民法第20条
  1. 制限行為能力者の相手方は、その制限行為能力者が行為能力者(行為能力の制限を受けない者をいう。以下同じ。)となった後、その者に対し、一箇月以上の期間を定めて、その期間内にその取り消すことができる行為を追認するかどうかを確答すべき旨の催告をすることができる。この場合において、その者がその期間内に確答を発しないときは、その行為を追認したものとみなす。
  2. 制限行為能力者の相手方が、制限行為能力者が行為能力者とならない間に、その法定代理人、保佐人又は補助人に対し、その権限内の行為について前項に規定する催告をした場合において、これらの者が同項の期間内に確答を発しないときも、同項後段と同様とする。
  3. 特別の方式を要する行為については、前2項の期間内にその方式を具備した旨の通知を発しないときは、その行為を取り消したものとみなす。
  4. 制限行為能力者の相手方は、被保佐人又は第17条第1項の審判を受けた被補助人に対しては、第1項の期間内にその保佐人又は補助人の追認を得るべき旨の催告をすることができる。この場合において、その被保佐人又は被補助人がその期間内にその追認を得た旨の通知を発しないときは、その行為を取り消したものとみなす。

条文の趣旨と解説

制限行為能力者と取引をした相手方は、その行為が取り消されるかどうか不安定な立場に置かれます(5条2項9条本文13条4項17条4項)。
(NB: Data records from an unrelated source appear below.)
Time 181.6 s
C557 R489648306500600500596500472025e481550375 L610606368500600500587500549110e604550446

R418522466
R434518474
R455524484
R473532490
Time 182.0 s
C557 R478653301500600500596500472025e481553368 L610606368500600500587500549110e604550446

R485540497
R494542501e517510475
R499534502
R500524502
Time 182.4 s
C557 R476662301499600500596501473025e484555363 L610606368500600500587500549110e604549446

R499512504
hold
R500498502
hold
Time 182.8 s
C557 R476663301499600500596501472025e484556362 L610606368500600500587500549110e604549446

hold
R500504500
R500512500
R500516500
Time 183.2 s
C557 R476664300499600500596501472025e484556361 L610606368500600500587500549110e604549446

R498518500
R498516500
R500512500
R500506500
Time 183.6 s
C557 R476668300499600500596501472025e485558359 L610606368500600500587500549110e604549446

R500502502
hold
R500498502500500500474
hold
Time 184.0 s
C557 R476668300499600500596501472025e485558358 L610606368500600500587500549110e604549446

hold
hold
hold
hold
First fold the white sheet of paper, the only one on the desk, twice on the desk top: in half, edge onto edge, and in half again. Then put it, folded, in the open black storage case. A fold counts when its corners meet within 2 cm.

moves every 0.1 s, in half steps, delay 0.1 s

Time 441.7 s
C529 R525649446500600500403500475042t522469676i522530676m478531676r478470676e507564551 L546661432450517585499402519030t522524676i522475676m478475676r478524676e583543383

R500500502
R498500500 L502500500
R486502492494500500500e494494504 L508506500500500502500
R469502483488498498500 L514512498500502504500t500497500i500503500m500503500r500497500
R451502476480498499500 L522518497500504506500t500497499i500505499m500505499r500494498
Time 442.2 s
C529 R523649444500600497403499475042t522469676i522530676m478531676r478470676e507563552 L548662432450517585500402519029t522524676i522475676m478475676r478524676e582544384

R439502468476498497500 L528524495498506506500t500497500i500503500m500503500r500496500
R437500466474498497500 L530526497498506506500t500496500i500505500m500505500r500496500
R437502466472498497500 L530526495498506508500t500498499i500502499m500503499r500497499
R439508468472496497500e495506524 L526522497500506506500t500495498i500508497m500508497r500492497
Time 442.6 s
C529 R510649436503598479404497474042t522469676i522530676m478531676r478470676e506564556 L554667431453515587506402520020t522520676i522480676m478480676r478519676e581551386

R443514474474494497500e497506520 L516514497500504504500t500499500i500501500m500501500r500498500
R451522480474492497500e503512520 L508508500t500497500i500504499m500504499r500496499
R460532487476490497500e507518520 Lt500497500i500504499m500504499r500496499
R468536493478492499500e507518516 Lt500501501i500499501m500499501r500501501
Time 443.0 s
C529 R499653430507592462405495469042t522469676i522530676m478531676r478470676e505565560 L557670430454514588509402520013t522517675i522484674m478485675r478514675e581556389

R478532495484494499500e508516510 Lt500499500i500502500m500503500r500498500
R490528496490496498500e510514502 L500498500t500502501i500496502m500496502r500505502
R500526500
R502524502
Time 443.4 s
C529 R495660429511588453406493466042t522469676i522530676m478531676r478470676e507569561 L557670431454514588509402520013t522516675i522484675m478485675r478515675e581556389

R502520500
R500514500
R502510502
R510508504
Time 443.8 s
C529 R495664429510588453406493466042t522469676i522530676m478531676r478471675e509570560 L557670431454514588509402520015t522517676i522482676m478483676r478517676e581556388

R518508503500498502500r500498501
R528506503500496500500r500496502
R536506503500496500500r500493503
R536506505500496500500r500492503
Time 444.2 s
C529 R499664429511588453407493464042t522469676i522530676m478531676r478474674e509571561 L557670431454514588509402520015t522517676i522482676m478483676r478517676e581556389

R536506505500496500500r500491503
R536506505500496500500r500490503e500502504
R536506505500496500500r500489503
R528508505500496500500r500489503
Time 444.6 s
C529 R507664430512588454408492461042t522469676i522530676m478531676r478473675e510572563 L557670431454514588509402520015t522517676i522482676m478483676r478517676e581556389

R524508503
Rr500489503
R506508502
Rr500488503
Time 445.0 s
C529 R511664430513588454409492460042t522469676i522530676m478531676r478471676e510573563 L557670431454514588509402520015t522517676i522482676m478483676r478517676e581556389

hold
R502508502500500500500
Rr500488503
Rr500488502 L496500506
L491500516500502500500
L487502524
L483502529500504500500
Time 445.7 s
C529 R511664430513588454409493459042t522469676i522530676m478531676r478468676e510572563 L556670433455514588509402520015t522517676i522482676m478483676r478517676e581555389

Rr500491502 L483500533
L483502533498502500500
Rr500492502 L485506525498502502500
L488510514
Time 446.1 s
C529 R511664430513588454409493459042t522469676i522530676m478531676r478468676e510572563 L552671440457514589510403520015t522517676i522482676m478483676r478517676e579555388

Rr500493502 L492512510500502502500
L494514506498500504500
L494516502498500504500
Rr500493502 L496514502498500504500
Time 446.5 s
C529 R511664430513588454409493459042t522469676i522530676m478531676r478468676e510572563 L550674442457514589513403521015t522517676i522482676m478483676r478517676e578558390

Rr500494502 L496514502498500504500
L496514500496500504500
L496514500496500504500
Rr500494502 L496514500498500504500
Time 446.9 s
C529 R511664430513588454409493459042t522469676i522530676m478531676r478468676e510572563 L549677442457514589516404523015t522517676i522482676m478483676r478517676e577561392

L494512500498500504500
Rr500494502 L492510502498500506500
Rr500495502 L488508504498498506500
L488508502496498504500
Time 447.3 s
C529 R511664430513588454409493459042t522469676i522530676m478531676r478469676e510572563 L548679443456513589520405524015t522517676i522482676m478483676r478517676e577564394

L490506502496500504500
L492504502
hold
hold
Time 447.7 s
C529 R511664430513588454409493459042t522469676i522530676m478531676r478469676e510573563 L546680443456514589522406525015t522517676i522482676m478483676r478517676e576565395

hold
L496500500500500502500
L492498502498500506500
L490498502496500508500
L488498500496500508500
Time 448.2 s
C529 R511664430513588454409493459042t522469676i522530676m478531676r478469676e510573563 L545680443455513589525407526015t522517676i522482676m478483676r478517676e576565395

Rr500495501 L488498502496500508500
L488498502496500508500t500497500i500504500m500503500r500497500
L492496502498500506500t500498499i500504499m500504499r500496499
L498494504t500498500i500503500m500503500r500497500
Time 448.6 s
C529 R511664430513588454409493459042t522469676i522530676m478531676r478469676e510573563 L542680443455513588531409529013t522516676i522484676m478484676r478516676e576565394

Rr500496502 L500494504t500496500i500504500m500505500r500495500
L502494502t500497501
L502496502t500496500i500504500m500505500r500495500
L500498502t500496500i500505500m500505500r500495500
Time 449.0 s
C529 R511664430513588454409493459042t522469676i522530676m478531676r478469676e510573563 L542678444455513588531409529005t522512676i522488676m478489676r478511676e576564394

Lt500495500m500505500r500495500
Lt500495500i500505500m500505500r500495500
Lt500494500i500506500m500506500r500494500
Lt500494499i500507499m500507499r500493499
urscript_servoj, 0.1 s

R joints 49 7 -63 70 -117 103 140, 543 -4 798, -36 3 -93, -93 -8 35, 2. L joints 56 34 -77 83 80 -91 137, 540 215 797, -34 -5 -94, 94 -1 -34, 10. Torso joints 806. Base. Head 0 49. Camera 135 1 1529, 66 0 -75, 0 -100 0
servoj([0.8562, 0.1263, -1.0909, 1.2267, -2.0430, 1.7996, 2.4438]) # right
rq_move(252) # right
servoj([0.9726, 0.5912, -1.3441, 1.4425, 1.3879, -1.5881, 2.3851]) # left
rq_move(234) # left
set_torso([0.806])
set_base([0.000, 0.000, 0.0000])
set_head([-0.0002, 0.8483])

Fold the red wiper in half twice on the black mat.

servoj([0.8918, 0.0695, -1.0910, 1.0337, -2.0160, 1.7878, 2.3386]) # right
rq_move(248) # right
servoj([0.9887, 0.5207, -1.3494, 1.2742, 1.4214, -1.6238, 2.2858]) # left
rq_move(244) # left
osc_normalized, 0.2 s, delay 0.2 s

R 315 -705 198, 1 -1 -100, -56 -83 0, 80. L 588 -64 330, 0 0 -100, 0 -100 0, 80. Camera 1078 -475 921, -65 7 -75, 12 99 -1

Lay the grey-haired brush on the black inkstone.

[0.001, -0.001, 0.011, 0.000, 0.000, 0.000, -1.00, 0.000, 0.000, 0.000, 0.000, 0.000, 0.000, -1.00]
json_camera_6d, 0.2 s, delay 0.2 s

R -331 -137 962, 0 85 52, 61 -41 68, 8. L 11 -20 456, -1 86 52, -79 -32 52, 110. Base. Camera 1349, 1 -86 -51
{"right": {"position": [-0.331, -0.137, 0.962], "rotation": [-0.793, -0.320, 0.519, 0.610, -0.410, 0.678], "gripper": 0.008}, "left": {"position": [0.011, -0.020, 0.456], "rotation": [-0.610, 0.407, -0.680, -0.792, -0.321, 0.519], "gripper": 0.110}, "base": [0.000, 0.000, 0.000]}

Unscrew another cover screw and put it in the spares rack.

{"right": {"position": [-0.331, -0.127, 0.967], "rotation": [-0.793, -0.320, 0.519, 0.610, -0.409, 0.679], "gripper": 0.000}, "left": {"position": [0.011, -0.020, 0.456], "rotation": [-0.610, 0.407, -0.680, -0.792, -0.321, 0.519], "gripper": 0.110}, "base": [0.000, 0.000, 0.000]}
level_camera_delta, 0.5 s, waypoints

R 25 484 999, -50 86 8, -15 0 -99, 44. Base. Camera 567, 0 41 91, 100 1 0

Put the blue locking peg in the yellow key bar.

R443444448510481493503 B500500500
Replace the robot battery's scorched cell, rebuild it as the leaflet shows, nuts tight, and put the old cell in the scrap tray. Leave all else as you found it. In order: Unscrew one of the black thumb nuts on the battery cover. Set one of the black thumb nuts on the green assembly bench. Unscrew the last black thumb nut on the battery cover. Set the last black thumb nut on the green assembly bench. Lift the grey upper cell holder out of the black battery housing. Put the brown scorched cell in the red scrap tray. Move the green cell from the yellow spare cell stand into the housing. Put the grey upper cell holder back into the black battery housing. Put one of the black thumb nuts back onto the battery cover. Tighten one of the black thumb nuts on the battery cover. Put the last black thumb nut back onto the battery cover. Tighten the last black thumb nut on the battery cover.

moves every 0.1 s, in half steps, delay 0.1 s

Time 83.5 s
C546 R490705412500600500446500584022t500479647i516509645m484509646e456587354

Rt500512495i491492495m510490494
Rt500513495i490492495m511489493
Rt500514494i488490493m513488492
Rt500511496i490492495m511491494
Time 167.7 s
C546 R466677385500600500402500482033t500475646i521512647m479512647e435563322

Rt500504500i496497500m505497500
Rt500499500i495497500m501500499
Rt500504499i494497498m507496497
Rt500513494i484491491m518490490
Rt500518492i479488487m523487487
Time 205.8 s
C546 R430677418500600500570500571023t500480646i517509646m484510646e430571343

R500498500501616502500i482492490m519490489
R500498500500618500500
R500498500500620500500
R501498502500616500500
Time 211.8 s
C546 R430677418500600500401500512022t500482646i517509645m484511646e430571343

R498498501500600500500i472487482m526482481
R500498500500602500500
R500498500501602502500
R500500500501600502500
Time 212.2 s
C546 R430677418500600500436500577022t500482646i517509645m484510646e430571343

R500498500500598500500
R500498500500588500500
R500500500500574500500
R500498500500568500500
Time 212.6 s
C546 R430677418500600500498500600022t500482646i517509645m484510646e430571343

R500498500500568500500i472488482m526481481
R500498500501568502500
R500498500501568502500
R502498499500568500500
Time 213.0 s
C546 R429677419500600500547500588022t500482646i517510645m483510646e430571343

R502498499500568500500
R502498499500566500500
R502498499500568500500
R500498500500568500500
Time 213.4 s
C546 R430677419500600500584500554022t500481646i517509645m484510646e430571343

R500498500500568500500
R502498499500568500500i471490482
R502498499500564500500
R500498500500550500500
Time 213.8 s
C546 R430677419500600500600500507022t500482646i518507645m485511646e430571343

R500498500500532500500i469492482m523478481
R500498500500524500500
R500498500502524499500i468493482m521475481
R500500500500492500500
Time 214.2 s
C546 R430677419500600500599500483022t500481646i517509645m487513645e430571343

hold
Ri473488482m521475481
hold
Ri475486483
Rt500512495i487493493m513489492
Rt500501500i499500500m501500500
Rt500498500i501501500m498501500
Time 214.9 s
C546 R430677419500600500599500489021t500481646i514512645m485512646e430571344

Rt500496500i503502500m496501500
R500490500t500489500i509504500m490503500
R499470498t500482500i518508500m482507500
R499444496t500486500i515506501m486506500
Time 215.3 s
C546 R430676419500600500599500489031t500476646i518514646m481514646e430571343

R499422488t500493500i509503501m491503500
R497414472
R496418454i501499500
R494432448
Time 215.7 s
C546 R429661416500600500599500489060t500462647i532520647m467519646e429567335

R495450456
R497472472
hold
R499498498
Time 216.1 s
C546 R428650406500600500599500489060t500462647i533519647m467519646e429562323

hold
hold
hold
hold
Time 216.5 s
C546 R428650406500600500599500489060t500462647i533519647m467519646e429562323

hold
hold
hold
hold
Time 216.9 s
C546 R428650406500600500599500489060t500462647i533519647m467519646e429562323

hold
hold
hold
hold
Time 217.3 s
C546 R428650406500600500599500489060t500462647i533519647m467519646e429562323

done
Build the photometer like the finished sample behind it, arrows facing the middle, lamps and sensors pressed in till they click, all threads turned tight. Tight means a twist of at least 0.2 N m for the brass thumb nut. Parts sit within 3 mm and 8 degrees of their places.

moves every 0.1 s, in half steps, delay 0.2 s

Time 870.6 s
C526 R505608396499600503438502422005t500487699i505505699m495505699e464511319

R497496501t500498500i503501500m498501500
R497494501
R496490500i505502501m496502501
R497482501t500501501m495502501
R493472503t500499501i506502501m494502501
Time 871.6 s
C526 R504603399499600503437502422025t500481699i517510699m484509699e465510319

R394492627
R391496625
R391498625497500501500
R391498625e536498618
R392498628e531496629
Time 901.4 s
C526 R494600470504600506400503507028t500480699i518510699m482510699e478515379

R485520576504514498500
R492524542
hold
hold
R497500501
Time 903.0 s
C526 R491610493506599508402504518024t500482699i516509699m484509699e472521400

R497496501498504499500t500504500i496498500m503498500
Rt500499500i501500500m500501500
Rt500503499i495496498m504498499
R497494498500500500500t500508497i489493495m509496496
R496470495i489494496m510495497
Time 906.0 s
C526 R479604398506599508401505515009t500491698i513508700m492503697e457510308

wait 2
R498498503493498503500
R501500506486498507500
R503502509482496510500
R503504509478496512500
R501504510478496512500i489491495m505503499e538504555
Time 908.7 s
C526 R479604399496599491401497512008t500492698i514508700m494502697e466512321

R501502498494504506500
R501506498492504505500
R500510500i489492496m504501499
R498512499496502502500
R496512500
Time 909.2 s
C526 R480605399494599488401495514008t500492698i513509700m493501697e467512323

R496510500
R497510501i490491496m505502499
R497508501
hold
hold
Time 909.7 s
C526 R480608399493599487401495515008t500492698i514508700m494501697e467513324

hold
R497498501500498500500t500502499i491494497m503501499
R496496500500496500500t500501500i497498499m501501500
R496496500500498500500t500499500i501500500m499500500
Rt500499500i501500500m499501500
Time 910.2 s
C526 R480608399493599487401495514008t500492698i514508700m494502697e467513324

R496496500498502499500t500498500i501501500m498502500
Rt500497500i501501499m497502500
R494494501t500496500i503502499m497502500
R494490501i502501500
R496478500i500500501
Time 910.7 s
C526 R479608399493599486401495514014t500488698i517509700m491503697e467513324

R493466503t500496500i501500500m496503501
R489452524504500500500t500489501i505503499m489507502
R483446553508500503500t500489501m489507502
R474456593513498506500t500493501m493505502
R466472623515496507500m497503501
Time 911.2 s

そこで、不安定な状態を解消して早期に法律関係を確定させるために、相手方に催告権を認めています。

制限行為能力者に対する催告

制限行為能力者の相手方は、制限行為能力者が行為能力者になった後、その者に対して、1ヶ月以上の期間を定めて、その期間内に取り消すことができる行為を追認するかどうかを確答すべき旨の催告をすることができ、その期間内に確答がなかったときは、その行為を追認したものとみなされます(本条1項)。

法定代理人、保佐人又は補助人に対する催告

制限行為能力者の相手方は、制限行為能力者が行為能力者とならない間に、その法定代理人、保佐人又は補助人に対して、その権限内の行為について、1ヶ月以上の期間を定めて、その期間内に取り消すことができる行為を追認するかどうかを確答すべき旨の催告をすることができ、これらの者が期間内に確答を発しなかったときも、その行為を追認したものとみなされます(本条2項)。

特別の手続を必要とする場合

後見監督人の同意を得なければならない場合(864条本文)や親権を行う父又は母とその子との利益が相反する場合(826条1項)など、特別の手続を必要とする場合において、期間内にその方式を具備した旨の通知を発しないときは、その行為を取り消したものとみなされます(本条3項)。

被保佐人又は被補助人に対する催告

制限行為能力者の相手方は、被保佐人又は補助人の同意を要する旨の審判(17条1項)を受けた被補助人に対して、1ヶ月以上の期間を定めて、その期間内に保佐人又は補助人の追認を得るべき旨を催告することができます。期間内に、被保佐人又は補助人が、追認を得た旨の通知を発しなかったときは、その行為を取り消したものとみなされます(本条4項)。